In deze zaak heeft de Centrale Raad van Beroep op 18 augustus 2023 uitspraak gedaan in hoger beroep tegen een eerdere beslissing van de rechtbank Gelderland. Appellant, geboren in 1977, heeft beperkingen door diverse psychische en fysieke aandoeningen en heeft een aanvraag ingediend voor een maatwerkvoorziening beschermd wonen op basis van de Wet maatschappelijke ondersteuning 2015 (Wmo 2015) in de vorm van een persoonsgebonden budget (pgb). Het college van burgemeester en wethouders van Nijmegen heeft deze aanvraag afgewezen, met als onderbouwing een advies van de GGD dat stelde dat appellant geen 24-uursbegeleiding nodig had en dat de benodigde zorg planbaar was.
De rechtbank heeft het beroep van appellant tegen deze afwijzing ongegrond verklaard. In hoger beroep heeft appellant betoogd dat het rapport van zijn psychiater, dr. N. Kaymaz, onvoldoende is meegewogen en dat hij wel degelijk recht heeft op de gevraagde maatwerkvoorziening. De Raad heeft vastgesteld dat het college niet deugdelijke motivering heeft gegeven voor de afwijzing van de aanvraag, en dat het besluit in strijd is met de Algemene wet bestuursrecht (Awb).
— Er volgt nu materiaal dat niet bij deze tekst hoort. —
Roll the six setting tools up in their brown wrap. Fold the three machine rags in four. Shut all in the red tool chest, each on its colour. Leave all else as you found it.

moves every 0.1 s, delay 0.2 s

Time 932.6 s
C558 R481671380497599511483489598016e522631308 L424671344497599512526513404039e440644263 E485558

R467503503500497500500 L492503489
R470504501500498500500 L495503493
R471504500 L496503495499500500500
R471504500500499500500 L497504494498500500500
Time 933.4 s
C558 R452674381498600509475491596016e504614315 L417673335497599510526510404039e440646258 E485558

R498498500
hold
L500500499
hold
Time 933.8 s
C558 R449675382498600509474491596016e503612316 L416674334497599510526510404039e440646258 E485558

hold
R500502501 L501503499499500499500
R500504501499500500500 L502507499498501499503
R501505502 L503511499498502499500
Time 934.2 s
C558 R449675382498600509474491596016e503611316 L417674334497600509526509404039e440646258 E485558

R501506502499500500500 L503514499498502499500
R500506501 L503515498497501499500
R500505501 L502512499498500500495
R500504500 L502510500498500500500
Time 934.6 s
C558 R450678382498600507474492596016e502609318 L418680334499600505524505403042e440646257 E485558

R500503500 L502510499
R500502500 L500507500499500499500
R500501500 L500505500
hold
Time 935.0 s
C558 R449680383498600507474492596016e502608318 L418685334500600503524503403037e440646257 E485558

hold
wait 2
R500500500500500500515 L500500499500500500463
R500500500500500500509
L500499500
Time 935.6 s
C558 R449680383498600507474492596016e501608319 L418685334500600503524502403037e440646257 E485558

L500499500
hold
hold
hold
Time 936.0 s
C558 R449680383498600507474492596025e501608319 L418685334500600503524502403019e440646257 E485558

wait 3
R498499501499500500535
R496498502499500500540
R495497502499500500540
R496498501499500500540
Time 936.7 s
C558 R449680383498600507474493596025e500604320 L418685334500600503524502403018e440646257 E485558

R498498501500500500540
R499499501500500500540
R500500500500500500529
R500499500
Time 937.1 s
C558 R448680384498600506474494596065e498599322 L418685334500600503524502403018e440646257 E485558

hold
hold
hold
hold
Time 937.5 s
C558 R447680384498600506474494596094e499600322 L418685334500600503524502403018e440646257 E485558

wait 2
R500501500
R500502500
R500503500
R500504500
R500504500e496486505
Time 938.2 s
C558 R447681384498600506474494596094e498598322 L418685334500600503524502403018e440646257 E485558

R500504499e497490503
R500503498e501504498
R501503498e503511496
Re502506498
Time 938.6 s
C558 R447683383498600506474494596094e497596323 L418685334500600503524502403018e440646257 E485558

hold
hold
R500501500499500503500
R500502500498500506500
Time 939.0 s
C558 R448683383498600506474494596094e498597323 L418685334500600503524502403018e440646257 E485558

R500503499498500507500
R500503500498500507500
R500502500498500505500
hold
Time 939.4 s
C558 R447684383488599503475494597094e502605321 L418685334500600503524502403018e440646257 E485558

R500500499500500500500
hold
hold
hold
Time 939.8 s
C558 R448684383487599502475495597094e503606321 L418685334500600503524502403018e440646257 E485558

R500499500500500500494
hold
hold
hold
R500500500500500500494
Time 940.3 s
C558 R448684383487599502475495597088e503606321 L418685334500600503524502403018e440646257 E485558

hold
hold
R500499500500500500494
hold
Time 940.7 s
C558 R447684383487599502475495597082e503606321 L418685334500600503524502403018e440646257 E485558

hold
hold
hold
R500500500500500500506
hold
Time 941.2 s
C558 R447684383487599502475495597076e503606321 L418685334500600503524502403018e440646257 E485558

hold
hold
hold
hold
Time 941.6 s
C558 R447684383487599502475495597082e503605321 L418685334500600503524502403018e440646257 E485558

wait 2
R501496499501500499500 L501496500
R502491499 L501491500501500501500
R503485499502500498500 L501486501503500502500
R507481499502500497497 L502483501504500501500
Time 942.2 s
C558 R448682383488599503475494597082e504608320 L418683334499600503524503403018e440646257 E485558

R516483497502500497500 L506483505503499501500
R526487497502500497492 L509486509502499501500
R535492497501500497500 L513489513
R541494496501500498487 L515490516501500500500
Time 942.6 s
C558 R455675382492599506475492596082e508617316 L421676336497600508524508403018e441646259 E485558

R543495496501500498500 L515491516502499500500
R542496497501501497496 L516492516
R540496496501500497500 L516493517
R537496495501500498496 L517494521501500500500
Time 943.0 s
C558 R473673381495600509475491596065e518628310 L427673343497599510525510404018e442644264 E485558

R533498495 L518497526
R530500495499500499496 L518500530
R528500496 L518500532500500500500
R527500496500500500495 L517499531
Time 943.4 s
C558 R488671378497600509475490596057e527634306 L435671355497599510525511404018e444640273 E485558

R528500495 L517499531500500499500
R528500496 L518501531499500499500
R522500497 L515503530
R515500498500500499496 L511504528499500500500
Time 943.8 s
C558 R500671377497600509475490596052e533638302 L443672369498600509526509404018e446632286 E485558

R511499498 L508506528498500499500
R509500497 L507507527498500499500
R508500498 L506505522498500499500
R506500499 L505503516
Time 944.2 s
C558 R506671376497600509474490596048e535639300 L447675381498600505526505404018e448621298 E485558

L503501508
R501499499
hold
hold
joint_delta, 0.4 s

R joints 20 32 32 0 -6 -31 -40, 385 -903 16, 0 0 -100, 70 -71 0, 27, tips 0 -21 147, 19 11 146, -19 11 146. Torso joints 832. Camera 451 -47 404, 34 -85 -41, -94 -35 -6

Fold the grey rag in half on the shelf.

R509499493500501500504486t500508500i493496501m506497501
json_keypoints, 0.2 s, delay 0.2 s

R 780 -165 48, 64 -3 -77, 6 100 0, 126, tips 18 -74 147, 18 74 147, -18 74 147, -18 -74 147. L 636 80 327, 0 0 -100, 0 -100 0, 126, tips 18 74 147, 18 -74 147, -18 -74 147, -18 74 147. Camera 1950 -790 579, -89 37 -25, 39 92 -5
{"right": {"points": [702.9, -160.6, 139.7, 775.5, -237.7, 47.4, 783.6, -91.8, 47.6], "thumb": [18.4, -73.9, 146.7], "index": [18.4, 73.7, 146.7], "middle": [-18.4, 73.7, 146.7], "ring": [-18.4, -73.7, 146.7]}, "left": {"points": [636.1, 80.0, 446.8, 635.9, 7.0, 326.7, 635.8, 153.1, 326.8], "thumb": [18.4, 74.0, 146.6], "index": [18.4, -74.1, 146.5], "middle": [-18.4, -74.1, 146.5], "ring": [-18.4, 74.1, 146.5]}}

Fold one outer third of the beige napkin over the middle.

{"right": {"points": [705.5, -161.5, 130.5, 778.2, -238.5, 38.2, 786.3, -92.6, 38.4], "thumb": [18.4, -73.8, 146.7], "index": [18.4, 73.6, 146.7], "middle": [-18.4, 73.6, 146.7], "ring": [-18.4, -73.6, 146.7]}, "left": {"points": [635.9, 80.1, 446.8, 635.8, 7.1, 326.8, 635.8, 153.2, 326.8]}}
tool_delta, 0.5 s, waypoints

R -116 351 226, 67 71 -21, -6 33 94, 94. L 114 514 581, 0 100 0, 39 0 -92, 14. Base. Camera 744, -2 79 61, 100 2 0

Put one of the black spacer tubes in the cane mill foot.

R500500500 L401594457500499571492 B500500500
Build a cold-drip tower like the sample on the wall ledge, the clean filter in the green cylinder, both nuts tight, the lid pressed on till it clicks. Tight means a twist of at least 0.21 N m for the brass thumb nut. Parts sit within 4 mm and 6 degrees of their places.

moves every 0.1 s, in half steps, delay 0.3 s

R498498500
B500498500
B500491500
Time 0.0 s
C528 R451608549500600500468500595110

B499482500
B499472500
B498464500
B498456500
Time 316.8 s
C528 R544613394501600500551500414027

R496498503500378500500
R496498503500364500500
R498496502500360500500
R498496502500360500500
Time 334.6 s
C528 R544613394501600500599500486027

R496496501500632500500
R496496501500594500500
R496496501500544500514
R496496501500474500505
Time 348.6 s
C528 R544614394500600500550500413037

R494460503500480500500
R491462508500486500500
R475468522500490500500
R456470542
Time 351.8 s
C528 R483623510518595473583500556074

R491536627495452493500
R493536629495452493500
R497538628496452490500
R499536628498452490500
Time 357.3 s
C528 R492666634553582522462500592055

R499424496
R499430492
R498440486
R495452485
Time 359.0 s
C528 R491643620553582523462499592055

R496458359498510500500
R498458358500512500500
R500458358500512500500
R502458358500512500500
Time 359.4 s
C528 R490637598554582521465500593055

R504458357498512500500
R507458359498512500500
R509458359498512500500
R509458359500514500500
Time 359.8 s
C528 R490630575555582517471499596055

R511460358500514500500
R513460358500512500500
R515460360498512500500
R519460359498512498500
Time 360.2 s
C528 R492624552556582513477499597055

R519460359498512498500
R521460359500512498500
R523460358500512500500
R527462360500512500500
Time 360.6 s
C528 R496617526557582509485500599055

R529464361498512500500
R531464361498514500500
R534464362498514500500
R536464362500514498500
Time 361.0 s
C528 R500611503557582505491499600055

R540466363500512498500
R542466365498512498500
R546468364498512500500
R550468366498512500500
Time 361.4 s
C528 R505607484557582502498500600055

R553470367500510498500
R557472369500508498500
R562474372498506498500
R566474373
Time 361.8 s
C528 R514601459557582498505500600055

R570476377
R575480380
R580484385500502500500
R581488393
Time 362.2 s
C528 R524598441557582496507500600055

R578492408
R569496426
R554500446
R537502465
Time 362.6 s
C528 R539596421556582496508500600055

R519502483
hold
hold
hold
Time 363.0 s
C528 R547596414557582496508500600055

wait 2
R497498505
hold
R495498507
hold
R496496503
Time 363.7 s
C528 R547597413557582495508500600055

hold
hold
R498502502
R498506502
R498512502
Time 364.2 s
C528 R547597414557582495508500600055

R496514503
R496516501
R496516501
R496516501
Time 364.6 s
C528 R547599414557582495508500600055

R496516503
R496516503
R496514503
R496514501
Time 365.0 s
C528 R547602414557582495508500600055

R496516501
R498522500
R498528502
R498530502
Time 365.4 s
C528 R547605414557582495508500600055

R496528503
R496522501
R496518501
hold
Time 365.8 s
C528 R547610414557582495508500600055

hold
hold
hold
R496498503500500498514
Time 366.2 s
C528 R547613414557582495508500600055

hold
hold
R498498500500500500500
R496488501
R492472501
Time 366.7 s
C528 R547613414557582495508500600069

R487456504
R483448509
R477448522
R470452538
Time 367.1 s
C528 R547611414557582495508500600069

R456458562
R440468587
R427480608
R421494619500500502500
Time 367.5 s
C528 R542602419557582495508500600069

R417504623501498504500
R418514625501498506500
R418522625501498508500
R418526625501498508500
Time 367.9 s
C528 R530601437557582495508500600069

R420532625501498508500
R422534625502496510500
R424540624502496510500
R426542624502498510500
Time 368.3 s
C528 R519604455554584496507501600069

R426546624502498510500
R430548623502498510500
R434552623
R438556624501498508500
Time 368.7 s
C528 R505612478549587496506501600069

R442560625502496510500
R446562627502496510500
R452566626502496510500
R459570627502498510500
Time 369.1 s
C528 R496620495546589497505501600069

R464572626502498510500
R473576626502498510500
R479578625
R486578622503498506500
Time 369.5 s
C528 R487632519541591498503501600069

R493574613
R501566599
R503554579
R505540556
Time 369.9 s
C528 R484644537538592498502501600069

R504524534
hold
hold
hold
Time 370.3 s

De Raad heeft de aangevallen uitspraak vernietigd, het beroep gegrond verklaard en het besluit van het college vernietigd. Tevens is het college opgedragen om een nieuwe beslissing op bezwaar te nemen, waarbij het college appellant moet voorlichten over de mogelijkheden die de Wmo 2015 biedt. De Raad heeft ook de proceskosten van appellant vergoed, die in totaal € 5.581,50 bedragen, en heeft bepaald dat het college het griffierecht van € 178,- aan appellant moet vergoeden.